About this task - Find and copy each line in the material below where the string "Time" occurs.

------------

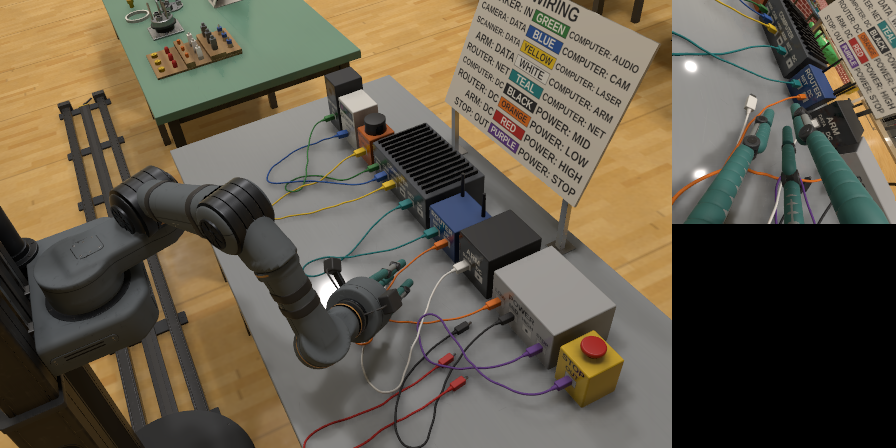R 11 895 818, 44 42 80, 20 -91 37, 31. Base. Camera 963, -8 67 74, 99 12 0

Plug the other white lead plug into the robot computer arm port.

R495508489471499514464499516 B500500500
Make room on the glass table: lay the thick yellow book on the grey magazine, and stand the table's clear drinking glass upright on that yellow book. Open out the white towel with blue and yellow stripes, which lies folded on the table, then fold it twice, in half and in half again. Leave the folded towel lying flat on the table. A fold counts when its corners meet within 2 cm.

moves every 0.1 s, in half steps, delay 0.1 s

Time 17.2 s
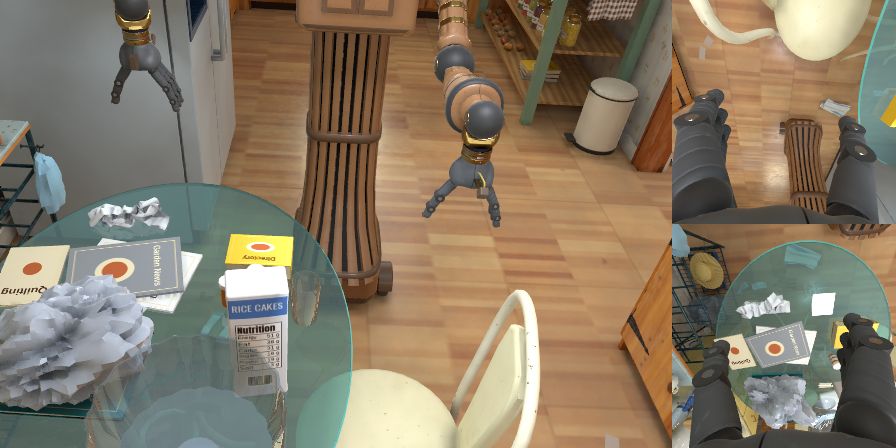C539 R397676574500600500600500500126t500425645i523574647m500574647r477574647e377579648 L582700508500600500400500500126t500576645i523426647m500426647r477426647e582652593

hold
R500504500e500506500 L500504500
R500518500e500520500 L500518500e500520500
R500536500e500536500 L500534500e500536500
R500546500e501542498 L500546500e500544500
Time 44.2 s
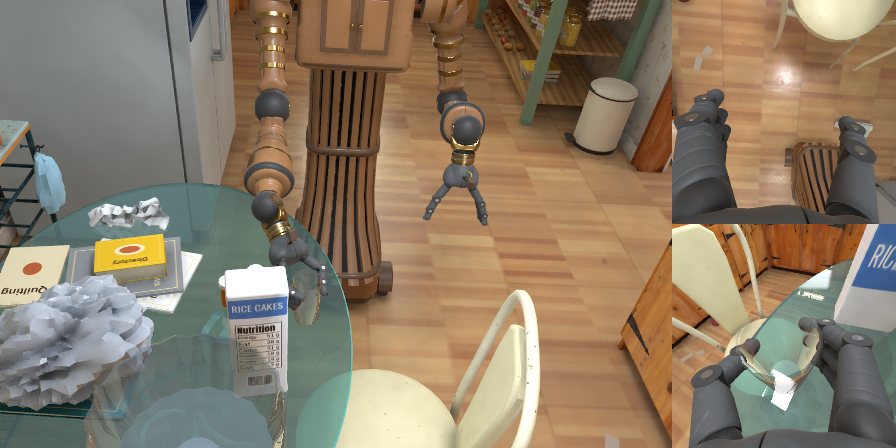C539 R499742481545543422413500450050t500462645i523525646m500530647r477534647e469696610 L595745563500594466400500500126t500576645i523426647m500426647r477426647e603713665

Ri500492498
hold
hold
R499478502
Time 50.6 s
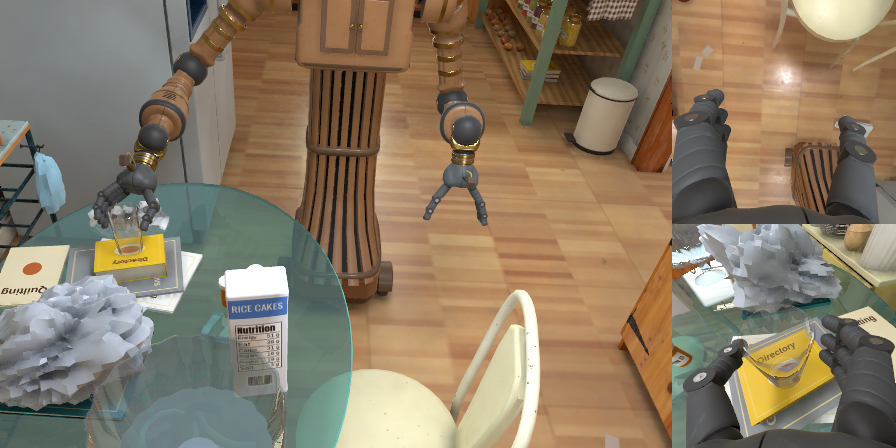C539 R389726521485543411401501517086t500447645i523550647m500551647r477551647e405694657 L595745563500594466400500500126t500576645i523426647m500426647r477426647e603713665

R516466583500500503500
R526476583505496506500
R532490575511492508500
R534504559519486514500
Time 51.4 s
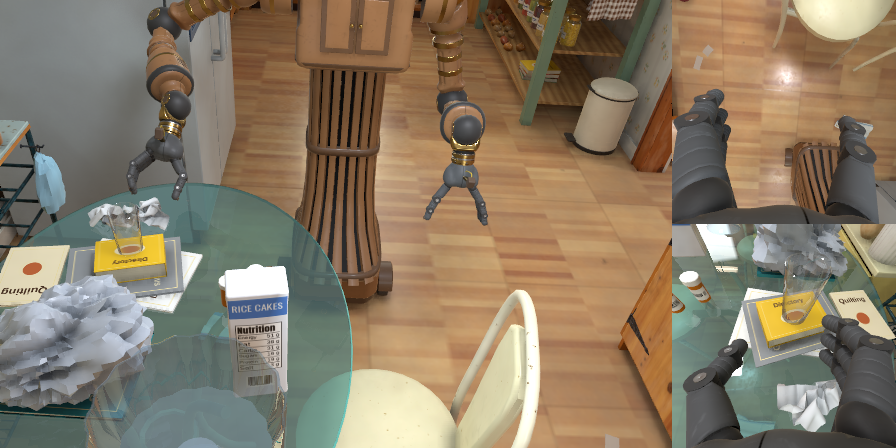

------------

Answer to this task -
Time 17.2 s
Time 44.2 s
Time 50.6 s
Time 51.4 s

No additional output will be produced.